Adds Mike Scully: “He’s a great collaborator. He doesn’t walk around with a beret and riding crop and saying, ’Do it my way.”’
A jeans and T-shirt are Gibson’s garb on the set, similar to the outfit he wears as the cover boy for Entertainment Weekly’s annual Hollywood power issue. No business suit is needed to advertise his clout.
Gibson, who scored an unexpected blockbuster with the self-financed “Passion,” which some observers called anti-Semitic, reportedly earned $400 million-plus from its theatrical release and DVDs.

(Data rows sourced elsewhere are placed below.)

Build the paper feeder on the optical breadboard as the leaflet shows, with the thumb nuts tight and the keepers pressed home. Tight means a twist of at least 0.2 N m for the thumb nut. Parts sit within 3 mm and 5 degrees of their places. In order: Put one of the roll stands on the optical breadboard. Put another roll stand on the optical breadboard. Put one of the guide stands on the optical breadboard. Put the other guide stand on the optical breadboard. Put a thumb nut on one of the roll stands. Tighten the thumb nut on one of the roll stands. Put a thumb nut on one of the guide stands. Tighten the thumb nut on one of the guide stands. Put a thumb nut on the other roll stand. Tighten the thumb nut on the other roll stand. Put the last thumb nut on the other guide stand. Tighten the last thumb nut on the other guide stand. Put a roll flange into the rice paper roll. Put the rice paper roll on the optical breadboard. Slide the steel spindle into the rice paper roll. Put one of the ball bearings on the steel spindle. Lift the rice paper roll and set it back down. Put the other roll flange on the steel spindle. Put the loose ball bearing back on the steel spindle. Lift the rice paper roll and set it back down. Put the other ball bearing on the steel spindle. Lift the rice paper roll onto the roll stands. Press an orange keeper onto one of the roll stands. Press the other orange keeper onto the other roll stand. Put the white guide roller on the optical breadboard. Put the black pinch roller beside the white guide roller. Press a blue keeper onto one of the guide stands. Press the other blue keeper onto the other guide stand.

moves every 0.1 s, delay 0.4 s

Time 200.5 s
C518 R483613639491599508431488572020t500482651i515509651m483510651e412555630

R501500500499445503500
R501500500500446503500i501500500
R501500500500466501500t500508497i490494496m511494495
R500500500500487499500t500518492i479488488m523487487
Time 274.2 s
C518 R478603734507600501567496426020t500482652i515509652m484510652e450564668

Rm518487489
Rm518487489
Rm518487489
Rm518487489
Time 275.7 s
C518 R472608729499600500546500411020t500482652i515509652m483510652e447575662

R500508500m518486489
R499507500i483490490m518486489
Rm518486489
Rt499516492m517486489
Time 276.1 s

The film’s success quashed speculation that Gibson was risking his career. He was honored as producer of the year this week at the Hollywood Film Awards and, as one studio executive told Entertainment Weekly: “He’s an entity now — a (Steven) Spielberg, a (Jerry) Bruckheimer.”
Gibson’s focus for the moment is on television. His Icon Productions company is behind the new dramas “Clubhouse” on CBS and “Kevin Hill” on UPN as well as “Complete Savages.”
Winning year for ABCOf the two major network series, neither is burning up the Nielsen ratings. “Complete Savages” drew 5.3 million viewers last week while “Clubhouse” had an audience of 8.4 million — compared to 18 million for top-ranked comedy “Everybody Loves Raymond” on CBS and 20.9 million for the new hit ABC drama “Desperate Housewives.”
In the Scullys’ view, the success of “Desperate Housewives” and another new ABC drama, “Lost,” is part of the reason their show is struggling. The two hourlong shows received heavy promotion; “Complete Savages” got relatively little.
Asked how he feels about his sitcom’s performance, Scully plays it droll: “Is it out? I’ve been so busy watching ‘Desperate Housewives’ and ‘Lost’ I didn’t notice.”
“The lack of focus on comedy right now for ABC has been disappointing to us,” he continued, “but we understand their need to launch a hit drama this year. Now that they’ve done it so successfully we’re ...”
“Ready to ride their coattails,” said Thacker-Scully, finishing the sentence.
A better time slot and more compatible shows — “8 Simple Rules” and “Hope and Faith,” which bracket “Complete Savages,” are more female-oriented — would be ideal, said the Scullys.
“I feel like we’re a thong in grandma’s underwear drawer right now,” is how Thacker-Scully puts it.
The couple became friendly with Gibson while working on a fund-raiser for Malibu High School (Scully and Gibson children were enrolled there). They share a familiarity with big broods like the one in “Complete Savages”: The Scullys have five kids, Gibson and his wife, Robyn, have seven.
Whether Gibson’s heavyweight status can help the series relocate, or survive, is unclear. Other Hollywood top dogs have seen their low-rated TV shows unceremoniously dumped, including “Titanic” director James Cameron (“Dark Angel”) and Bruckheimer (“Skin”).
Uncertainty aside, the project that was intended to be fun for all has lived up to the goal, the Scullys said. Gibson would seem to agree.
“I see blue skies,” he croons during rehearsal, a smile on his face.